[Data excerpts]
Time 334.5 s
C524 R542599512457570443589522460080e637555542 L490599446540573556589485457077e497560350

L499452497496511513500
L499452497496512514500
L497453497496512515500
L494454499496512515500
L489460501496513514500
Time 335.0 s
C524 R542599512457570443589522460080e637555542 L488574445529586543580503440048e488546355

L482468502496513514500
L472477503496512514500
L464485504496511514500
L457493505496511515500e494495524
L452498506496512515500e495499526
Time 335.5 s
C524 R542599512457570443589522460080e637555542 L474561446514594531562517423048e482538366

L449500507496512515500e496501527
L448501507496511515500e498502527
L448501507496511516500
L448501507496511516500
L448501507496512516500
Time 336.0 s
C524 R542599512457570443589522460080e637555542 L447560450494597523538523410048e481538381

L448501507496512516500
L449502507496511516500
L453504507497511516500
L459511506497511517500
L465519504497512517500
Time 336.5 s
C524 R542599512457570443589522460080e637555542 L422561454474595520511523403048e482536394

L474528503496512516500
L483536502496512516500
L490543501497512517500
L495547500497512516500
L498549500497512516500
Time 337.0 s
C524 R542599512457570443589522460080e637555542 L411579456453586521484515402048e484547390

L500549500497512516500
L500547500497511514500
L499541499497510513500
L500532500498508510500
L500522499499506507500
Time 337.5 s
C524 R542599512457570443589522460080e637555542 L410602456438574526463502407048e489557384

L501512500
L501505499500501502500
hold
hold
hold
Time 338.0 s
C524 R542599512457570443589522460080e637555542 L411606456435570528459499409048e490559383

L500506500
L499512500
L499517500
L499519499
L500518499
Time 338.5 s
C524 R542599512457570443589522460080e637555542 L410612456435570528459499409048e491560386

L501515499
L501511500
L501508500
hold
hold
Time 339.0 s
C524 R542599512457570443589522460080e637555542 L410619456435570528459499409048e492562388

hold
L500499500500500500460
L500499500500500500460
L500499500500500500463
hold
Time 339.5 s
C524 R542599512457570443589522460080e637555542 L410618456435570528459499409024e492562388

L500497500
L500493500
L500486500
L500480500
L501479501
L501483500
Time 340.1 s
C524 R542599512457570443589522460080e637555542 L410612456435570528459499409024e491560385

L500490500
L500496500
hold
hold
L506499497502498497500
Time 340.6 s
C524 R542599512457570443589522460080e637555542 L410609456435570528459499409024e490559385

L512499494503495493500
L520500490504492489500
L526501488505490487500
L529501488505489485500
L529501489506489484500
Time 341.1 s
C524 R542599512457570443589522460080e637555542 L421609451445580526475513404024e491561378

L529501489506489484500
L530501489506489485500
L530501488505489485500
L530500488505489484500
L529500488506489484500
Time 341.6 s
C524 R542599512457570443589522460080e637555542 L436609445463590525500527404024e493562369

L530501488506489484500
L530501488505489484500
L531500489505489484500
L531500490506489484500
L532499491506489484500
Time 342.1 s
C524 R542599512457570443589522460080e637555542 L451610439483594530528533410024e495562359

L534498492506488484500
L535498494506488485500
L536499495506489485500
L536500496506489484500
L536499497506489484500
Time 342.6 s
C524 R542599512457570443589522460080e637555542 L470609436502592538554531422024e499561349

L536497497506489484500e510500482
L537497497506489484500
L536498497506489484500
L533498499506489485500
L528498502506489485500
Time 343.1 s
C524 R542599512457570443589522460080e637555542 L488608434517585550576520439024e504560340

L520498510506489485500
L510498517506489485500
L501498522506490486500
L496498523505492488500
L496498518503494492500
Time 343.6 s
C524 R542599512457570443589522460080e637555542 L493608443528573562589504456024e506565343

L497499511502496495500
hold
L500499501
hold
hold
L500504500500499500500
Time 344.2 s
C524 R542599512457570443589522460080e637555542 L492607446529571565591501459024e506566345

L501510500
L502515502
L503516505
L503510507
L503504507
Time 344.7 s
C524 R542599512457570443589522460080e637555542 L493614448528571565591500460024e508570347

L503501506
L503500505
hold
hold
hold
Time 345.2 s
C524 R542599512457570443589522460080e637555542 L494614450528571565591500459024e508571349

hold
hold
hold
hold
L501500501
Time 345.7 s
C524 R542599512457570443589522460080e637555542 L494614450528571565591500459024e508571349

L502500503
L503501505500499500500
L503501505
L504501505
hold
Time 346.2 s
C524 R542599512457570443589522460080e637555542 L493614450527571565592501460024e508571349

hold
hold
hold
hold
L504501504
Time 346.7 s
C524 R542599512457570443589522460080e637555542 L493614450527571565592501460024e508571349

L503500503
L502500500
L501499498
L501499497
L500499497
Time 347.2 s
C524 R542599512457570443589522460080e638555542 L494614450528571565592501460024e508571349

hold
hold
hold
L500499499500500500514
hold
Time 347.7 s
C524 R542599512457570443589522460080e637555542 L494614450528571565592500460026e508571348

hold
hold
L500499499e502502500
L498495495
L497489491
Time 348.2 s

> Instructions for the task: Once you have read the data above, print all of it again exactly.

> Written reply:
Time 334.5 s
C524 R542599512457570443589522460080e637555542 L490599446540573556589485457077e497560350

L499452497496511513500
L499452497496512514500
L497453497496512515500
L494454499496512515500
L489460501496513514500
Time 335.0 s
C524 R542599512457570443589522460080e637555542 L488574445529586543580503440048e488546355

L482468502496513514500
L472477503496512514500
L464485504496511514500
L457493505496511515500e494495524
L452498506496512515500e495499526
Time 335.5 s
C524 R542599512457570443589522460080e637555542 L474561446514594531562517423048e482538366

L449500507496512515500e496501527
L448501507496511515500e498502527
L448501507496511516500
L448501507496511516500
L448501507496512516500
Time 336.0 s
C524 R542599512457570443589522460080e637555542 L447560450494597523538523410048e481538381

L448501507496512516500
L449502507496511516500
L453504507497511516500
L459511506497511517500
L465519504497512517500
Time 336.5 s
C524 R542599512457570443589522460080e637555542 L422561454474595520511523403048e482536394

L474528503496512516500
L483536502496512516500
L490543501497512517500
L495547500497512516500
L498549500497512516500
Time 337.0 s
C524 R542599512457570443589522460080e637555542 L411579456453586521484515402048e484547390

L500549500497512516500
L500547500497511514500
L499541499497510513500
L500532500498508510500
L500522499499506507500
Time 337.5 s
C524 R542599512457570443589522460080e637555542 L410602456438574526463502407048e489557384

L501512500
L501505499500501502500
hold
hold
hold
Time 338.0 s
C524 R542599512457570443589522460080e637555542 L411606456435570528459499409048e490559383

L500506500
L499512500
L499517500
L499519499
L500518499
Time 338.5 s
C524 R542599512457570443589522460080e637555542 L410612456435570528459499409048e491560386

L501515499
L501511500
L501508500
hold
hold
Time 339.0 s
C524 R542599512457570443589522460080e637555542 L410619456435570528459499409048e492562388

hold
L500499500500500500460
L500499500500500500460
L500499500500500500463
hold
Time 339.5 s
C524 R542599512457570443589522460080e637555542 L410618456435570528459499409024e492562388

L500497500
L500493500
L500486500
L500480500
L501479501
L501483500
Time 340.1 s
C524 R542599512457570443589522460080e637555542 L410612456435570528459499409024e491560385

L500490500
L500496500
hold
hold
L506499497502498497500
Time 340.6 s
C524 R542599512457570443589522460080e637555542 L410609456435570528459499409024e490559385

L512499494503495493500
L520500490504492489500
L526501488505490487500
L529501488505489485500
L529501489506489484500
Time 341.1 s
C524 R542599512457570443589522460080e637555542 L421609451445580526475513404024e491561378

L529501489506489484500
L530501489506489485500
L530501488505489485500
L530500488505489484500
L529500488506489484500
Time 341.6 s
C524 R542599512457570443589522460080e637555542 L436609445463590525500527404024e493562369

L530501488506489484500
L530501488505489484500
L531500489505489484500
L531500490506489484500
L532499491506489484500
Time 342.1 s
C524 R542599512457570443589522460080e637555542 L451610439483594530528533410024e495562359

L534498492506488484500
L535498494506488485500
L536499495506489485500
L536500496506489484500
L536499497506489484500
Time 342.6 s
C524 R542599512457570443589522460080e637555542 L470609436502592538554531422024e499561349

L536497497506489484500e510500482
L537497497506489484500
L536498497506489484500
L533498499506489485500
L528498502506489485500
Time 343.1 s
C524 R542599512457570443589522460080e637555542 L488608434517585550576520439024e504560340

L520498510506489485500
L510498517506489485500
L501498522506490486500
L496498523505492488500
L496498518503494492500
Time 343.6 s
C524 R542599512457570443589522460080e637555542 L493608443528573562589504456024e506565343

L497499511502496495500
hold
L500499501
hold
hold
L500504500500499500500
Time 344.2 s
C524 R542599512457570443589522460080e637555542 L492607446529571565591501459024e506566345

L501510500
L502515502
L503516505
L503510507
L503504507
Time 344.7 s
C524 R542599512457570443589522460080e637555542 L493614448528571565591500460024e508570347

L503501506
L503500505
hold
hold
hold
Time 345.2 s
C524 R542599512457570443589522460080e637555542 L494614450528571565591500459024e508571349

hold
hold
hold
hold
L501500501
Time 345.7 s
C524 R542599512457570443589522460080e637555542 L494614450528571565591500459024e508571349

L502500503
L503501505500499500500
L503501505
L504501505
hold
Time 346.2 s
C524 R542599512457570443589522460080e637555542 L493614450527571565592501460024e508571349

hold
hold
hold
hold
L504501504
Time 346.7 s
C524 R542599512457570443589522460080e637555542 L493614450527571565592501460024e508571349

L503500503
L502500500
L501499498
L501499497
L500499497
Time 347.2 s
C524 R542599512457570443589522460080e638555542 L494614450528571565592501460024e508571349

hold
hold
hold
L500499499500500500514
hold
Time 347.7 s
C524 R542599512457570443589522460080e637555542 L494614450528571565592500460026e508571348

hold
hold
L500499499e502502500
L498495495
L497489491
Time 348.2 s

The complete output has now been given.